The disclosure is not intended to be limited to the implementations shown herein. Various modifications to the implementations described in this disclosure may be readily apparent to those skilled in the art, and the generic principles defined herein may be applied to other implementations without departing from the spirit or scope of this disclosure. The teachings of the invention provided herein can be applied to other methods and systems, and are not limited to the methods and systems described above, and elements and acts of the various embodiments described above can be combined to provide further embodiments. Accordingly, the novel methods and systems described herein may be embodied in a variety of other forms; furthermore, various omissions, substitutions and changes in the form of the methods and systems described herein may be made without departing from the spirit of the disclosure. The accompanying claims and their equivalents are intended to cover such forms or modifications as would fall within the scope and spirit of the disclosure.

Claims

1. (canceled)

2. (canceled)

3. (canceled)

4. (canceled)

5. (canceled)

6. (canceled)

7. (canceled)

8. (canceled)

9. (canceled)

10. (canceled)

11. (canceled)

12. (canceled)

13. (canceled)

14. (canceled)

15. (canceled)

16. (canceled)

17. (canceled)

18. A method for producing layered tissue constructs, comprising a controller, a set of platforms, and a set of stations;

the controller generating a first control signal to result in platforms indexing between stations;

generating additional control signals to position each platform relative to each station;

generating additional control signals to result in material dispensed at one or more stations in defined patterns simultaneously;

until all platforms have sequenced through all stations for all layers as required,

forming complete tissue constructs on each platform.
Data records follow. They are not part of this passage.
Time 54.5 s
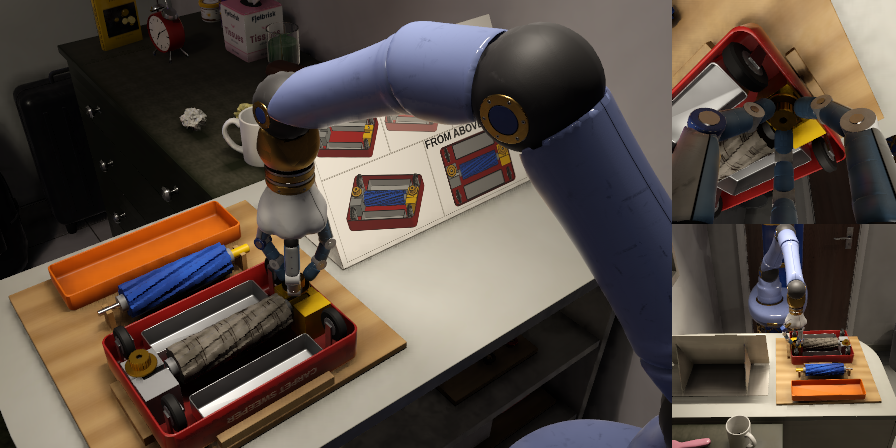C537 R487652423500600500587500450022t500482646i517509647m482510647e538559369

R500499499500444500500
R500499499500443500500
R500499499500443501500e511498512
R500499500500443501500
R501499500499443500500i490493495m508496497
19. Method of claim 18, where the controller acquires inspection information from one or more stations related to the partially formed or finished tissue constructs.

20. A method of producing layered tissue constructs, carried out by a computer, comprising steps:

positioning platforms in relation to stations;

directing one or more stations to perform material dispensing operations for a layer of a tissue construct on each platform;

and sequencing the platforms and stations to successively form all layers of all tissue constructs, patterns and sequences for depositing layers computed or recalled from computer memory.
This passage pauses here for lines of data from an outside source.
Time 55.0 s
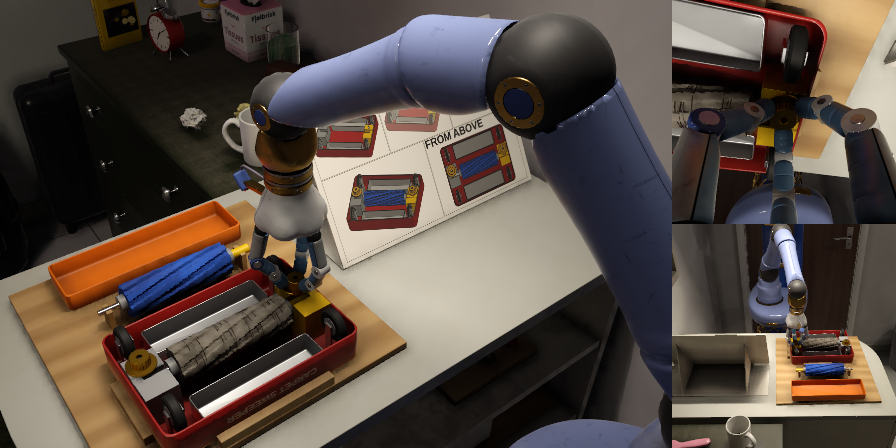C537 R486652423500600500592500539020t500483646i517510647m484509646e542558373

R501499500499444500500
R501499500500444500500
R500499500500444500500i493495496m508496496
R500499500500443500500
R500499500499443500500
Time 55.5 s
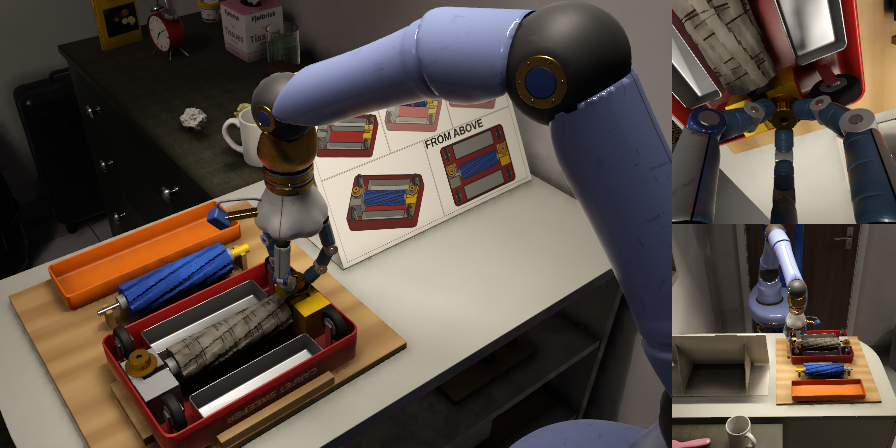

21. Method of claim 20, with the computer acquiring inspection information from one or more stations related to the partially formed or finished tissue constructs.

22. A method for producing tissue constructs formed of one or more materials,

dispensed or applied in patterned layers

on build plates or print surfaces on each of two or more platforms,

sequenced or indexed through two or more stations, the method comprising: performing dispensing, mechanical modification, chemical modification, biological modification, or inspection operations;

operations of stations and relative positioning of platforms and stations directed by signals from a controller; and

causing station operations on platforms to be performed simultaneously,

for each patterned layer until all layers have been applied in sequence to all tissue constructs on all platforms.

23. Method of claim 22, where the sequencing of platforms through stations is performed synchronously.

24. Method of claim 22, where the sequencing of platforms through stations is performed asynchronously.

25. Method of claim 22, where the stations are held in stable positions, while the platforms are positioned relative to stations.

26. Method of claim 22, where the platforms are held in stable positions, while the stations are positioned relative to platforms.